Looking back, I do think there’s something to be said for the power that television could theoretically have in terms of delivering medical information.


There are a lot of studies on how, in parts of Africa today, they’ve used plays and television and storytelling to get life-saving HIV/AIDS information to young people. There is something to be said for how writing this Golden Girls paper gave me perspective in terms of broadening the way I look at how any creative performative product — television, theater, whatever it is — can impart this information. It informed the way I looked at those things moving forward, both in terms of how I consume them but also informing how I create science communication products.


Enough Wicker

What does the TV landscape look like these days as compared to the 1980s?


Miles Martin

It’s so different.

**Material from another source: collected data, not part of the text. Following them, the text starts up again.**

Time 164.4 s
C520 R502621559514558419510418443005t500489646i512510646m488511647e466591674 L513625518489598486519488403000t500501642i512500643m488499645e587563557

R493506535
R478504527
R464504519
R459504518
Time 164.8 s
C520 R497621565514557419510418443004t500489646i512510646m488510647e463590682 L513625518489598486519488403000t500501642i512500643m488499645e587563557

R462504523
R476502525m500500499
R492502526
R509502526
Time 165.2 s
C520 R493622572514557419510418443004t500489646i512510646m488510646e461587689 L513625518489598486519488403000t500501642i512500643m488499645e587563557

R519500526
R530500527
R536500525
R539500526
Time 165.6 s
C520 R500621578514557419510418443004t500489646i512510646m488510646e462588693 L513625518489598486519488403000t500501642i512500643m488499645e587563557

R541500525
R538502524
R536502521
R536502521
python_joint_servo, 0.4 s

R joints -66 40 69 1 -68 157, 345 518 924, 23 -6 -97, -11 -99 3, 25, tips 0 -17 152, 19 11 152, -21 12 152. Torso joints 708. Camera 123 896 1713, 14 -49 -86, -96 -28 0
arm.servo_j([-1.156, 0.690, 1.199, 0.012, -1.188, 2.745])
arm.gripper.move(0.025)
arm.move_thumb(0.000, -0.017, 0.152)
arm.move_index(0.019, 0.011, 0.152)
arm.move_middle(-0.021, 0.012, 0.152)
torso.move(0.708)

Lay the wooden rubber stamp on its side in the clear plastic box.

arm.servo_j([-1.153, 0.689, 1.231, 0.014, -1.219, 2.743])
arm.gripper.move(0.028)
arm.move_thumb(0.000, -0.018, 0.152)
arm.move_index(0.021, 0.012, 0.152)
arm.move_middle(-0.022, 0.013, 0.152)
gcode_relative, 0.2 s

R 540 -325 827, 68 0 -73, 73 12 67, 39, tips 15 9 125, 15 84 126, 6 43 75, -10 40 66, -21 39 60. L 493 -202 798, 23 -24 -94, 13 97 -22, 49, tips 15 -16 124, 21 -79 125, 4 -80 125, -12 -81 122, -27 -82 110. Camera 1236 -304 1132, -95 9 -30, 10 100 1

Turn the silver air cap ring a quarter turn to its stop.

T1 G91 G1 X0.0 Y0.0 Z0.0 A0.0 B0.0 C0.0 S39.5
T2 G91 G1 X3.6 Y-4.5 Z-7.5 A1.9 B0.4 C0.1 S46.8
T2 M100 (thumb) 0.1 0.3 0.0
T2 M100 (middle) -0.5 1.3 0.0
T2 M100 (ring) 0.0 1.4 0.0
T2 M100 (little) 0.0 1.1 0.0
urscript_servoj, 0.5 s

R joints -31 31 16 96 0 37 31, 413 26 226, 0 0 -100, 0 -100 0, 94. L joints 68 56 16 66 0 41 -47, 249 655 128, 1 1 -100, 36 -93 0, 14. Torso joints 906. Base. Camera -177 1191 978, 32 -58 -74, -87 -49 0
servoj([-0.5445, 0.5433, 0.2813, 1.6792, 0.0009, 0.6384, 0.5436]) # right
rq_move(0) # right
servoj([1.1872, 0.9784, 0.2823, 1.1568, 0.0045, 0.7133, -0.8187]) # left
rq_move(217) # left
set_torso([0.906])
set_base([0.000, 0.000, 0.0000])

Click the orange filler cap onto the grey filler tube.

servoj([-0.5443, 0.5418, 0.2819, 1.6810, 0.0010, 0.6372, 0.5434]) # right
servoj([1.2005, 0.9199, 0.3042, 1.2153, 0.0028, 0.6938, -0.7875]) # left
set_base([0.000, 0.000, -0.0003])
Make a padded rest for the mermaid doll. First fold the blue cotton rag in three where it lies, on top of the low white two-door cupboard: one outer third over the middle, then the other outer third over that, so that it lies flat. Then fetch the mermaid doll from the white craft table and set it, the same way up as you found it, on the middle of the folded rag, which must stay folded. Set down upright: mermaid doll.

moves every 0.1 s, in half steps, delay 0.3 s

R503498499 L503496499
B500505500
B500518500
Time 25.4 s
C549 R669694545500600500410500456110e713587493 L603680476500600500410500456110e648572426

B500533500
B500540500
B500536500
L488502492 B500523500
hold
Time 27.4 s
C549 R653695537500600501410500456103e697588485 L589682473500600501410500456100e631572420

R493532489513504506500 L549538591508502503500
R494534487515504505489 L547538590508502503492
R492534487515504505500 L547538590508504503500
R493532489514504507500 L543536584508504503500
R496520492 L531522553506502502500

In my paper, I refer to The Golden Girls as being unique in transmitting ideas to audiences because of its “intersectional position in the range of programming available.” These days, someone can suggest you watch something, and you never have to, because there’s a thousand other things you could be watching. I don’t watch anything anyone tells me to! I say I’m gonna ‘add it to the list’ — there’s no list. And I feel like you can relate to this, being a pop culture scholar: We can only watch so much, because we have to watch the same thing 100 times.


I mean, how can I try a new show when I have to go back and look for this one particular minute instance I just remembered in The Golden Girls?